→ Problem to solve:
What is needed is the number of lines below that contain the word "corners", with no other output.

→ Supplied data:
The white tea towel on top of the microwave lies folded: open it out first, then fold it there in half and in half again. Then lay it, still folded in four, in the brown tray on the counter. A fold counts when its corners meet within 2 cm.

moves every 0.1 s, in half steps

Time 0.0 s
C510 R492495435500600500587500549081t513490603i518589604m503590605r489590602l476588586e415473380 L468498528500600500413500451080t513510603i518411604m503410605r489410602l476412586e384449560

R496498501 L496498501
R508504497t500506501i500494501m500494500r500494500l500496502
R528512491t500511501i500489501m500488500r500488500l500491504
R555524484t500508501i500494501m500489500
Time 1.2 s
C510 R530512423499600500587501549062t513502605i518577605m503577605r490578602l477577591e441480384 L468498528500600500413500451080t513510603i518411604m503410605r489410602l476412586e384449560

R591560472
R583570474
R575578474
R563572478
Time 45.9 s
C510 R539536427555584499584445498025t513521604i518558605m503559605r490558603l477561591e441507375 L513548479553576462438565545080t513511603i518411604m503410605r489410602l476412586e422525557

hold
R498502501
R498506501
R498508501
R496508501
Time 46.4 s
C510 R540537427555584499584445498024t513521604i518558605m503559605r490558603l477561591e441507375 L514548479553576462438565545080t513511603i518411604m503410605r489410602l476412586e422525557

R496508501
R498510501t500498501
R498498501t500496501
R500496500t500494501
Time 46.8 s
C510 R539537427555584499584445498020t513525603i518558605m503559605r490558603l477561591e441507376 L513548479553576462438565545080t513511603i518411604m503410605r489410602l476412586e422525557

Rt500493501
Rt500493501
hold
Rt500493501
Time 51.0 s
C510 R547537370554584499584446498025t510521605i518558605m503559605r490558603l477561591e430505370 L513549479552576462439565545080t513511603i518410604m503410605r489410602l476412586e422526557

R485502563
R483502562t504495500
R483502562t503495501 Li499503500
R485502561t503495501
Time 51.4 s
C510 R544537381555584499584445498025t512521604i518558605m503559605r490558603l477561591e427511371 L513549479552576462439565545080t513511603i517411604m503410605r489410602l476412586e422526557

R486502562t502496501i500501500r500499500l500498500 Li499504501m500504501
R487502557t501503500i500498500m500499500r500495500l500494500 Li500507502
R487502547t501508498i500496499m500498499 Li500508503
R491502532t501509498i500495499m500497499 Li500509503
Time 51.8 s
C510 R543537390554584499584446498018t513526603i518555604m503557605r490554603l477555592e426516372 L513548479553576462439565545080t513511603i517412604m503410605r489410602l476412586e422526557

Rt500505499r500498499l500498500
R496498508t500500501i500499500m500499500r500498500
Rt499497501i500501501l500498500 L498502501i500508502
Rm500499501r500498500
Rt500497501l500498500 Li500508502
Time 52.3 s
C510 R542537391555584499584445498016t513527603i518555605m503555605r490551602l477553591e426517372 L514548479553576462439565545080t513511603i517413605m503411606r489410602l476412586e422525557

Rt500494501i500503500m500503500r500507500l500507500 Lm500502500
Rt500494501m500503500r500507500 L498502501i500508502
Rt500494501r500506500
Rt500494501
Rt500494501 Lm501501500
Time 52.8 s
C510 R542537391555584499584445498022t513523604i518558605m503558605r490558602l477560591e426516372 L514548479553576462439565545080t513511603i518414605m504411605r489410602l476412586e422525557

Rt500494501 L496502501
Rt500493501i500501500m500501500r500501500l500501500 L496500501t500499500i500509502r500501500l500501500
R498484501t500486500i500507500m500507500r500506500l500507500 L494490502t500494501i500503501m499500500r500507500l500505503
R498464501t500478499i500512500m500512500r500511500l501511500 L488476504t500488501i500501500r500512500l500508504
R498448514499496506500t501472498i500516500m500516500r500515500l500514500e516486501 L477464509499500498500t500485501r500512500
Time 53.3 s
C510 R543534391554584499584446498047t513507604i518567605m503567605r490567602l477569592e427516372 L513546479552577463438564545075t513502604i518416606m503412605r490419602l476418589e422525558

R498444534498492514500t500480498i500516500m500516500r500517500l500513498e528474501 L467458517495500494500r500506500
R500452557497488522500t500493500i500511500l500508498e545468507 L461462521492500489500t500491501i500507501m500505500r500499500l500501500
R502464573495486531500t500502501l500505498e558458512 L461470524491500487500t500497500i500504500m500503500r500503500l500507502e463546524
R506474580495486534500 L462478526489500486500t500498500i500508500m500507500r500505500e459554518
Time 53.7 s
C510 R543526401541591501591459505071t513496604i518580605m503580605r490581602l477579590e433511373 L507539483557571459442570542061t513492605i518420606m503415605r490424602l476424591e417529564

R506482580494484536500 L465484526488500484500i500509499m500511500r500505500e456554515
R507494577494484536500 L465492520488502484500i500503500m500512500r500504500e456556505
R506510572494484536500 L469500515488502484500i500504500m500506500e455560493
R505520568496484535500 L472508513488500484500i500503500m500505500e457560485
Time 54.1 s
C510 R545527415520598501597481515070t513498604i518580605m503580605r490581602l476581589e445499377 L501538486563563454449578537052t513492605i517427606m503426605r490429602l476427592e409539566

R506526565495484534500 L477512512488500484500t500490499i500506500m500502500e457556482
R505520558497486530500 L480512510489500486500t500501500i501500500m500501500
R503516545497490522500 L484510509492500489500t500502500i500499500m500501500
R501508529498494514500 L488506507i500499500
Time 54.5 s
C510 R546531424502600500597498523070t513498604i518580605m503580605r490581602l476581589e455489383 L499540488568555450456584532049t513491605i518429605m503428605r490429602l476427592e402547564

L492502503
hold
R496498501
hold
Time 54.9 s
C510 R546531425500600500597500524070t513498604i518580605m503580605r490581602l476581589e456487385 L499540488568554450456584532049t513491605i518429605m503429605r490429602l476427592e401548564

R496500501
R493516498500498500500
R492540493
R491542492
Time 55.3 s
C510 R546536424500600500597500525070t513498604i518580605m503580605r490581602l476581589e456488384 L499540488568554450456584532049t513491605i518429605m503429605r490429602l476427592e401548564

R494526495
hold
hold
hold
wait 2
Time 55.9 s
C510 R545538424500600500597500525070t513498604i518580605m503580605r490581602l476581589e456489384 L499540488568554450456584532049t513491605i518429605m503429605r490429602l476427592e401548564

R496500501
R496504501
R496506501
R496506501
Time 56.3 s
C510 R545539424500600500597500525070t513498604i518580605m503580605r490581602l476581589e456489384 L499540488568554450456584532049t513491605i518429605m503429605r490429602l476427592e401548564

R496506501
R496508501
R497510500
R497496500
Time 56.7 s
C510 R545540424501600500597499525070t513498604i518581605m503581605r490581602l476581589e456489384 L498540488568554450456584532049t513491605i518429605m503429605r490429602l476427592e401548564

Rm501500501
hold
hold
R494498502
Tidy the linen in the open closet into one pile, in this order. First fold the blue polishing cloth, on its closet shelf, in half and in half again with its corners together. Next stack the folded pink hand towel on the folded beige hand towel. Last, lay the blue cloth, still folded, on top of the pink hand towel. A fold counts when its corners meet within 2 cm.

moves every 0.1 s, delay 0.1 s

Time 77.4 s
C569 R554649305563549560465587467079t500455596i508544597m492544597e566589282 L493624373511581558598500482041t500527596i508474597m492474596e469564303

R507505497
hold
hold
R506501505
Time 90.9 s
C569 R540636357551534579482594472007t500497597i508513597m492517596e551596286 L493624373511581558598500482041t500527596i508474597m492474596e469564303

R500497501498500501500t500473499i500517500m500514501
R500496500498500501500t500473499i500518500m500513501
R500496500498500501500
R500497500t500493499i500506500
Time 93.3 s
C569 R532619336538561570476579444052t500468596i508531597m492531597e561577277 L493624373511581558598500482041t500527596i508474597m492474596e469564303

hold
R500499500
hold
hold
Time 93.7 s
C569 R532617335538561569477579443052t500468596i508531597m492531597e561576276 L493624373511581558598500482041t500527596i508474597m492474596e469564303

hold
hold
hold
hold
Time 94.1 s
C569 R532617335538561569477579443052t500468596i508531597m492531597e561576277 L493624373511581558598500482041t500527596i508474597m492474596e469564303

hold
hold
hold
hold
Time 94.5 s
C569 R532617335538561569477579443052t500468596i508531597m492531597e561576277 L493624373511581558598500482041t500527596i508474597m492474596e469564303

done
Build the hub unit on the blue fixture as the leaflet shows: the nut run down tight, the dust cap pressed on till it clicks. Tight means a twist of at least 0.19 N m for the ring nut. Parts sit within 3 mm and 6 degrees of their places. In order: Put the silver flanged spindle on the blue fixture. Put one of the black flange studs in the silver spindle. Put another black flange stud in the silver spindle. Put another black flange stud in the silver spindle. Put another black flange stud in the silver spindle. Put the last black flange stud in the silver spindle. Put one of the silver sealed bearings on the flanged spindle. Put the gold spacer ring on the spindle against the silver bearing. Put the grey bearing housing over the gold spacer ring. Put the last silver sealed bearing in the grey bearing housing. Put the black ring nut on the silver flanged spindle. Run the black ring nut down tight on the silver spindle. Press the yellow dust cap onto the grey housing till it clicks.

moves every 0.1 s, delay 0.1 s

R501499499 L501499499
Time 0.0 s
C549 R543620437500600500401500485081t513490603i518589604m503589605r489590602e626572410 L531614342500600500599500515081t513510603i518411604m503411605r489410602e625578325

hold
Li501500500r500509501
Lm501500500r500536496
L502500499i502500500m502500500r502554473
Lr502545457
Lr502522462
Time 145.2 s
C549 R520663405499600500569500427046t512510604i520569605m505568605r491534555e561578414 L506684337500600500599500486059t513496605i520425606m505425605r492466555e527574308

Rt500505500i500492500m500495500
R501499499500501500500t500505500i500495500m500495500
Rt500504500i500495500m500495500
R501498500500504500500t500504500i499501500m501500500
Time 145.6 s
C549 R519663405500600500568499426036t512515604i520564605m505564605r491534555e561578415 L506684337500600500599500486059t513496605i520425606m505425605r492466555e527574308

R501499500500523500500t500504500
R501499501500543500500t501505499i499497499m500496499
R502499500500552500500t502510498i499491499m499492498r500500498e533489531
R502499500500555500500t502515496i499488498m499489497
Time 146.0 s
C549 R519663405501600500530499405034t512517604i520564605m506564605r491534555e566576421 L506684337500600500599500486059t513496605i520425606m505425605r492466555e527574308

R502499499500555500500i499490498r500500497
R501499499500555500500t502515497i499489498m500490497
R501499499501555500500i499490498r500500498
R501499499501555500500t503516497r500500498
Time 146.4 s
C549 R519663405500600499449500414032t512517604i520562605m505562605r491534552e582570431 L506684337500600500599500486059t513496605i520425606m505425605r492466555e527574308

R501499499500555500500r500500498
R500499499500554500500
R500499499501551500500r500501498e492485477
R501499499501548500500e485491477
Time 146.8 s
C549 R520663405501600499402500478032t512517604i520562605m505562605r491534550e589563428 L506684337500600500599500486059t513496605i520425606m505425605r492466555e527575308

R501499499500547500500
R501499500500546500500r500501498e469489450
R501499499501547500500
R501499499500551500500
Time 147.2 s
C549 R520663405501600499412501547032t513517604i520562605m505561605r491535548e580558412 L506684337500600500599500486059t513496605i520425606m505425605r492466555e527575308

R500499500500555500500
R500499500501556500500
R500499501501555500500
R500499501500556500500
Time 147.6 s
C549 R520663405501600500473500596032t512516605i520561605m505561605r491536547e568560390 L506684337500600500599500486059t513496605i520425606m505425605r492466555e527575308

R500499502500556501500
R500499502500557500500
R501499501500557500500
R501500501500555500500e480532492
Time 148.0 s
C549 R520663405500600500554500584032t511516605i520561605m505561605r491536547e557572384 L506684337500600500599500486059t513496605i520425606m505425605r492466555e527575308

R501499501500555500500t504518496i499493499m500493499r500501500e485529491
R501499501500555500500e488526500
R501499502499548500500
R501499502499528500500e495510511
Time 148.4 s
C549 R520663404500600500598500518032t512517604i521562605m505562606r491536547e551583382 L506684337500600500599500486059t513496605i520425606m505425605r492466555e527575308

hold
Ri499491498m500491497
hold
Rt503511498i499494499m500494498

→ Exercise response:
2